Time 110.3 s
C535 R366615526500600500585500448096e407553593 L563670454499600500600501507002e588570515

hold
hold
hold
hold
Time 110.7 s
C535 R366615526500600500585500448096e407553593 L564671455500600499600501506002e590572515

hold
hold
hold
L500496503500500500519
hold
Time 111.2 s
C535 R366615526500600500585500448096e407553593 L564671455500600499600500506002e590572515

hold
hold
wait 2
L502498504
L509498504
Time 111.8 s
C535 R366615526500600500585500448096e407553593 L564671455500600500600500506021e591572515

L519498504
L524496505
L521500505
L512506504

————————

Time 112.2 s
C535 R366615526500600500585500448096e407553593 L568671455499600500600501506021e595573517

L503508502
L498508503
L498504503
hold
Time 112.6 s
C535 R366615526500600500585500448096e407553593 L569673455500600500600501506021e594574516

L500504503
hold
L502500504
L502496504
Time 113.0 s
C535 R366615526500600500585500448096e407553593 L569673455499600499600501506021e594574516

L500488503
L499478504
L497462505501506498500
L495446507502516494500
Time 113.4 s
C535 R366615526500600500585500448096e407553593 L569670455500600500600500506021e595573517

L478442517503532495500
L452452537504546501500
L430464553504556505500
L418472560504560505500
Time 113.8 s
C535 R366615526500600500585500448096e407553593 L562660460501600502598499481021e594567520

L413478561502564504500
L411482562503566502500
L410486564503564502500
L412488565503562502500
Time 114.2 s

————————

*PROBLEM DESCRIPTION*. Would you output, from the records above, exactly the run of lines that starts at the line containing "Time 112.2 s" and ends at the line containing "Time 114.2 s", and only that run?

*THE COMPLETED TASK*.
Time 112.2 s
C535 R366615526500600500585500448096e407553593 L568671455499600500600501506021e595573517

L503508502
L498508503
L498504503
hold
Time 112.6 s
C535 R366615526500600500585500448096e407553593 L569673455500600500600501506021e594574516

L500504503
hold
L502500504
L502496504
Time 113.0 s
C535 R366615526500600500585500448096e407553593 L569673455499600499600501506021e594574516

L500488503
L499478504
L497462505501506498500
L495446507502516494500
Time 113.4 s
C535 R366615526500600500585500448096e407553593 L569670455500600500600500506021e595573517

L478442517503532495500
L452452537504546501500
L430464553504556505500
L418472560504560505500
Time 113.8 s
C535 R366615526500600500585500448096e407553593 L562660460501600502598499481021e594567520

L413478561502564504500
L411482562503566502500
L410486564503564502500
L412488565503562502500
Time 114.2 s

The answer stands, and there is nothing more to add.